まずは、井戸を閉じるお祓いをします。これは、強制ではございませんが、弊社で工事する場合は基本的にはお祓いをいたします。井戸の中には水の神様が宿っていると考え、感謝を伝えるのが一般的であるという考えからです。

次に、井戸の中の水をポンプを使ってすべて吸い上げます。ゴミが落ちている場合などは取れる範囲で清掃します。次に、井戸枠を外します。

そしてここがポイントです。埋め戻すときにパイプをさしてその周りへ川砂や砂利、砕石など自然で安全な材料を重機で入れて埋めます。地表を整地し表面の土と慣らして埋め戻し工事は終わりです。

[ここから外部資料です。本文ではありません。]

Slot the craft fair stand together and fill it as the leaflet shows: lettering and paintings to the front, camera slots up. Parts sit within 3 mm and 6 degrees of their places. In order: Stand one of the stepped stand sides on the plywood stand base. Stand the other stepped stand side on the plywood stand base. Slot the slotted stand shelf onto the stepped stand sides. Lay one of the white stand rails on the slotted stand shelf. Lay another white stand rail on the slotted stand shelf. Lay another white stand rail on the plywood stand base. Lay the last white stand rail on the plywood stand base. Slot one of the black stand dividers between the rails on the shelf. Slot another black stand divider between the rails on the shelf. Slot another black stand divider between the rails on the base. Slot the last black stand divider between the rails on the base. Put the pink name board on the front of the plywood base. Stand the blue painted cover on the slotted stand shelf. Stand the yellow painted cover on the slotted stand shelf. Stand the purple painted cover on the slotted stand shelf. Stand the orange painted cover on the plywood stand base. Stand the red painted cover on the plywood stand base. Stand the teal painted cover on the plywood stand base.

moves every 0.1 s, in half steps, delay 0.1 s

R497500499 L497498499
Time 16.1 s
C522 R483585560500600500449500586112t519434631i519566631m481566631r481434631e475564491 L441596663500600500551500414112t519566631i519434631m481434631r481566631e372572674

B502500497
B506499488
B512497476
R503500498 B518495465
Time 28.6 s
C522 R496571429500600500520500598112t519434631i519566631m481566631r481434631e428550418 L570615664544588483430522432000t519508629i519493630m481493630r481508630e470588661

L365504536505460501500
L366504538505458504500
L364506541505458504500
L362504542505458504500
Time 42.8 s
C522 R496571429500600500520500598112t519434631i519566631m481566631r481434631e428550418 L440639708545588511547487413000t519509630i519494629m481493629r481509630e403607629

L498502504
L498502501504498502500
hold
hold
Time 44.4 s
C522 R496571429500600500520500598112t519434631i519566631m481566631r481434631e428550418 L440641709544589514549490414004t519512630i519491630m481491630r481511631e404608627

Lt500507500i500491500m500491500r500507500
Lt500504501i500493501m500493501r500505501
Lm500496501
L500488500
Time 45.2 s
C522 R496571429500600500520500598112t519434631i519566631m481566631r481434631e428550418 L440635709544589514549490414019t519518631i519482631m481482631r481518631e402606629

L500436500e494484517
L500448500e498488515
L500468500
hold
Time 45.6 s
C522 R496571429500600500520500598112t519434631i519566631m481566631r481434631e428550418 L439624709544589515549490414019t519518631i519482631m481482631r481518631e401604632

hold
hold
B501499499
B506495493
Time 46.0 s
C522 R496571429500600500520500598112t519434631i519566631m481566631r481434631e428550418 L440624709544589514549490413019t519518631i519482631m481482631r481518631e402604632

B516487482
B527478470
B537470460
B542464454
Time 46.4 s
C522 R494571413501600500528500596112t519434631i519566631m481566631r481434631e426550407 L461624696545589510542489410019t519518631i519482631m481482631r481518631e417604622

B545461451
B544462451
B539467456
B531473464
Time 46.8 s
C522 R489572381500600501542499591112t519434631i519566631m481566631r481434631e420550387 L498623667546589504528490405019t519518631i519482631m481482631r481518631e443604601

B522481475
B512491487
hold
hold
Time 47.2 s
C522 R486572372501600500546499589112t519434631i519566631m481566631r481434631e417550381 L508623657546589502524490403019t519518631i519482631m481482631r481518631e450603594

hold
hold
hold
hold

工事が終わりると、まっさらな土の一カ所からパイプの先っちょだけがひょこり顔を出している状態です。このパイプを「息抜き」と呼んでいます。

井戸の「息抜き」とは?

「息抜き」に関する科学的根拠ですが、地中の「ガス抜き」の意味が強いという理解です。

天然ガスは、地中のプランクトンの死骸で発生するそうですが、千葉県はその天然ガスが豊かであるそうです。以前、九十九里でも天然ガスの事件が起きています。

参照:国土交通省 関東地方整備局「営繕工事のける天然ガス対応のための関係官公庁連絡会議編

また、地下で暮らしている微生物について調べ滋賀県立「琵琶湖博物館」さんの「うみっこ通信」が面白かったので、リンクを貼っておきます。

参照:「うみっこ通信

このように、天然ガスは地下水の中に溶けこんだ状態で存在しているそうで、昔の人は、それを知っていたのかどうかは不明ですが、息抜きと言われるパイプを設置するのは、井戸を埋める工事では必須の工事となっています。

井戸を埋めるには、お祓いをして、埋め戻し、その時には息抜きのためのパイプも設置するというのが井戸の埋め戻し工事の流れとなっています。

以上今回は、井戸を埋める工事と息抜きについて解説しました。埋め戻しには、自然界を壊さないためにプロの技術が必要です。必ず専門の業者に依頼して埋め戻しを行ってくださいね。